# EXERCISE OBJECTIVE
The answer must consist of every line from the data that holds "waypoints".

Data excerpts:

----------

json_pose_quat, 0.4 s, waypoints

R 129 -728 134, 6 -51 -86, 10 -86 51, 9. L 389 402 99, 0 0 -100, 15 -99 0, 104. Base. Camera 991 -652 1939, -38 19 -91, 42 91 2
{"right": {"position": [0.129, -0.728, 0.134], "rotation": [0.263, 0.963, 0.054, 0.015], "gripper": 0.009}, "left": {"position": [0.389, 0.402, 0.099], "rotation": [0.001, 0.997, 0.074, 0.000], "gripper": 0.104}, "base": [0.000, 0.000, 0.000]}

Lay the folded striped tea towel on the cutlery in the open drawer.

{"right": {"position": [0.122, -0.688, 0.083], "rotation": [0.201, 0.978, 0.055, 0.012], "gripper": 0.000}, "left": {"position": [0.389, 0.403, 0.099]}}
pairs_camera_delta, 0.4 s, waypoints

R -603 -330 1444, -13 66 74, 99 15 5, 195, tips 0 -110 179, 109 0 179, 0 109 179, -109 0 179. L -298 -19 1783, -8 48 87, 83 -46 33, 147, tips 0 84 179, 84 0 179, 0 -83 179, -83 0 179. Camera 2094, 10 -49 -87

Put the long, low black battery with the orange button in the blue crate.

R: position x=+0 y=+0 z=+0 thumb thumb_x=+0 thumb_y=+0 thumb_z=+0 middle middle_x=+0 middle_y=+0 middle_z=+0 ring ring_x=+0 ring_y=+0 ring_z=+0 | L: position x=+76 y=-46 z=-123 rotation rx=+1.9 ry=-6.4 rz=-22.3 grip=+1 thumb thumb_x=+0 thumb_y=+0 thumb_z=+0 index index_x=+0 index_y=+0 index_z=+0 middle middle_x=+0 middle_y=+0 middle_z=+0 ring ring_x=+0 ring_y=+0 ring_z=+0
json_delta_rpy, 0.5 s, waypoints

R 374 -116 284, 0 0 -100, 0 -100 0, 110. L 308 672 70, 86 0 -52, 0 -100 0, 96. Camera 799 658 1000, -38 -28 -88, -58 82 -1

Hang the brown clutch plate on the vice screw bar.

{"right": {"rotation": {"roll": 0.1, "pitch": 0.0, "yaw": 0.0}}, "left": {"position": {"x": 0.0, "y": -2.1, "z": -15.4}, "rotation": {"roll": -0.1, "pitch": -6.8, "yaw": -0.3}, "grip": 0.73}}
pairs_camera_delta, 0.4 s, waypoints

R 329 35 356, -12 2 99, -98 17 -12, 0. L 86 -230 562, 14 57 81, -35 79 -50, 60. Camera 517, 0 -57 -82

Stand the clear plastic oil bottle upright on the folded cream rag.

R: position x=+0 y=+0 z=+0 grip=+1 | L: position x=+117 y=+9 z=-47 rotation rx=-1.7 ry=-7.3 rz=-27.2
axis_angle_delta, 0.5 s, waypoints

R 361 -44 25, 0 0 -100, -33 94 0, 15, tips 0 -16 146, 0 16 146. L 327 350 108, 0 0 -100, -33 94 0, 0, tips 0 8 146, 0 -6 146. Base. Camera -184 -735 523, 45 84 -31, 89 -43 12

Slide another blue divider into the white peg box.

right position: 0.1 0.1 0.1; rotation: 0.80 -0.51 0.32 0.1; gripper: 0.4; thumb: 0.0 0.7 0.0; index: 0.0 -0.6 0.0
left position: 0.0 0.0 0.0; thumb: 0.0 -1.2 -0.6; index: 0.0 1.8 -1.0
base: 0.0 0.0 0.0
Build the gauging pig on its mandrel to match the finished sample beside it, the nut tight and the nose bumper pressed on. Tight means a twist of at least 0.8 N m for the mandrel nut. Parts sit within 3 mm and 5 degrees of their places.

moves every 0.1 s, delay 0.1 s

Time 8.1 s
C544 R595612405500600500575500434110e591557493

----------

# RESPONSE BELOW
json_pose_quat, 0.4 s, waypoints
pairs_camera_delta, 0.4 s, waypoints
json_delta_rpy, 0.5 s, waypoints
pairs_camera_delta, 0.4 s, waypoints
axis_angle_delta, 0.5 s, waypoints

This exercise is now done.